I’m not sure I understand how that is fundamentally different from clock drift between the sketch and emonCMS. You still have clock drift underlying the random jitter, so (considering just one transmitter) each sample gets the time stamp on arrival as before - it’s just that rather than following a regular pattern of one missed or overwritten - depending on the direction of drift - every n minutes (or hours), you’d have a scatter of correct or missed (or overwritten) samples spread randomly either side of the n minutes event. For a single transmitter, that’s an obvious degradation of the data for no benefit, but considering many transmitters, it would make each individual channel’s data less consistent. The gain would be that long periods of missing data across pairs of channels should disappear, as suggested by @heckler.

That addresses the ‘scatter’ problem but sadly, it still leaves the issue of clock drift.

The other point about the length of the transmission is that with (say) 4 transmitters, the maximum time change needs to be only a few tens of milliseconds - if it was ±5 transmission periods (± 2 mains cycles with the longest data packet), there’s something like a 90% chance of no collision between any pair of transmitters. (Not being a statistician, I need to think about that for a long time, but that’s my best guess.)

I’m afraid I still think there’s no easy solution. I’m also reasonably certain that there isn’t a solution.

nchaveiro · 29 September 2019 10:07

I’m using a different approuch on this but will break compatibility.
By using GitHub - LowPowerLab/RFM69: RFM69 library for RFM69W, RFM69HW, RFM69CW, RFM69HCW (semtech SX1231, SX1231H) lib, you get some nice features:

digital rssi
configurable transmit power
package acknowledge

Each emonth listens (measures rssi) and only start a transmition if there is no chatting. A random delay is used to avoid colisions with other modules listening at the same time.
Each emonth tx power is lowered until no ackowledge is received and up a notch so that each module only transmits with the power level required to reach the base.

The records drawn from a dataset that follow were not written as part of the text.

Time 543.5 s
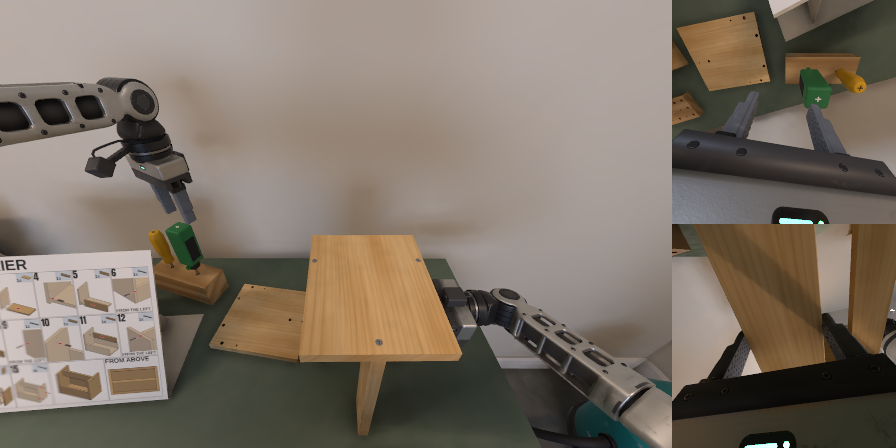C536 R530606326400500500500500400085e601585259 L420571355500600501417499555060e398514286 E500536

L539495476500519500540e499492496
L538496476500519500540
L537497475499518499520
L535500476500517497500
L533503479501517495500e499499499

With this i was able to make the 2 AA cells live for more than 2 years on a network of 5 emonths posting every minute.
I can share my code for emonth and base if you want to take a look.

Robert.Wall · 29 September 2019 10:57

Thank you for that, Nuno.

I have looked at LPL and I did indeed see some of those features. I think @pb66 has looked too. As you say, adopting it would break compatibility, but now that the sketch in the emonPi is no longer automatically overwritten when the Pi’s emonCMS software is updated, there’s nothing to stop anyone changing to the LowPowerLabs library. But of course, the two libraries will not operate together as the message headers have some fundamental differences in their structure.

I think if Claudio @heckler wanted to go down that route, your code would be a very good start for him. However, it still doesn’t solve the possible timing problem with emonCMS that @pb66 pointed out.